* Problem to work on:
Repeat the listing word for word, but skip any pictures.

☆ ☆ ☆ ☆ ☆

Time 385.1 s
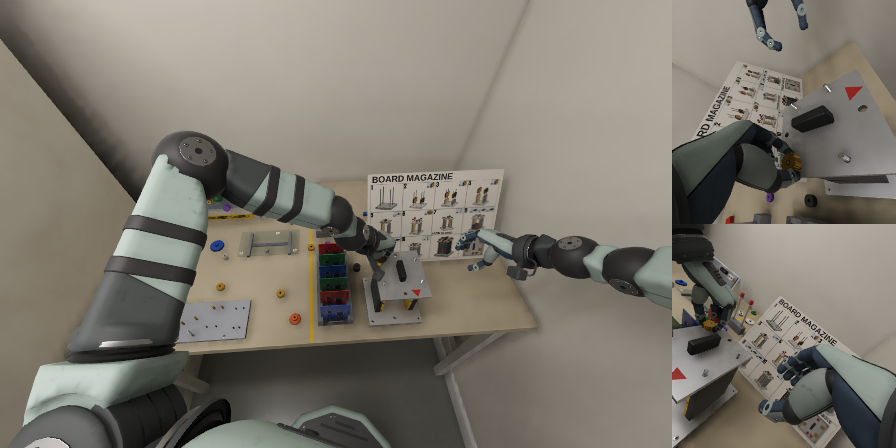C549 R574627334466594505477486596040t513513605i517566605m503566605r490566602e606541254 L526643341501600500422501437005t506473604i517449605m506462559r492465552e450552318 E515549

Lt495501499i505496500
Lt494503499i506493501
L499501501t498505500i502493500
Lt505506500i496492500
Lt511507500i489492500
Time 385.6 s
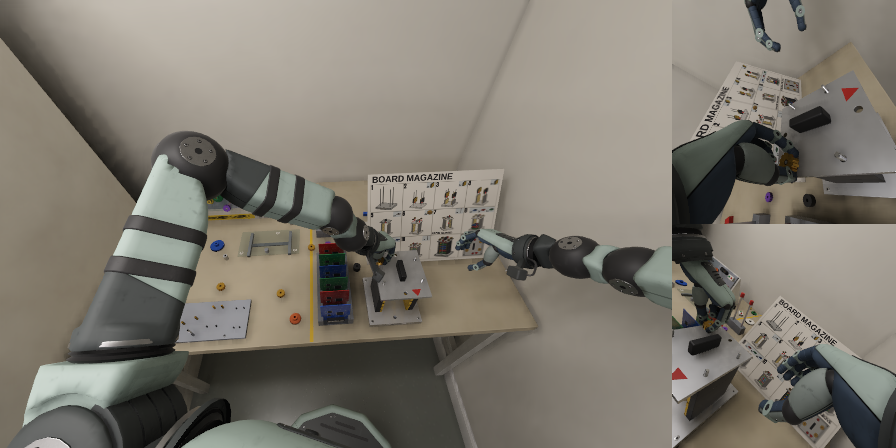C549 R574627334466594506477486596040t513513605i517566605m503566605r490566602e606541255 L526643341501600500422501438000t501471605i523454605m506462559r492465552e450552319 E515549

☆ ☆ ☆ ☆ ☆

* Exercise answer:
Time 385.1 s
C549 R574627334466594505477486596040t513513605i517566605m503566605r490566602e606541254 L526643341501600500422501437005t506473604i517449605m506462559r492465552e450552318 E515549

Lt495501499i505496500
Lt494503499i506493501
L499501501t498505500i502493500
Lt505506500i496492500
Lt511507500i489492500
Time 385.6 s
C549 R574627334466594506477486596040t513513605i517566605m503566605r490566602e606541255 L526643341501600500422501438000t501471605i523454605m506462559r492465552e450552319 E515549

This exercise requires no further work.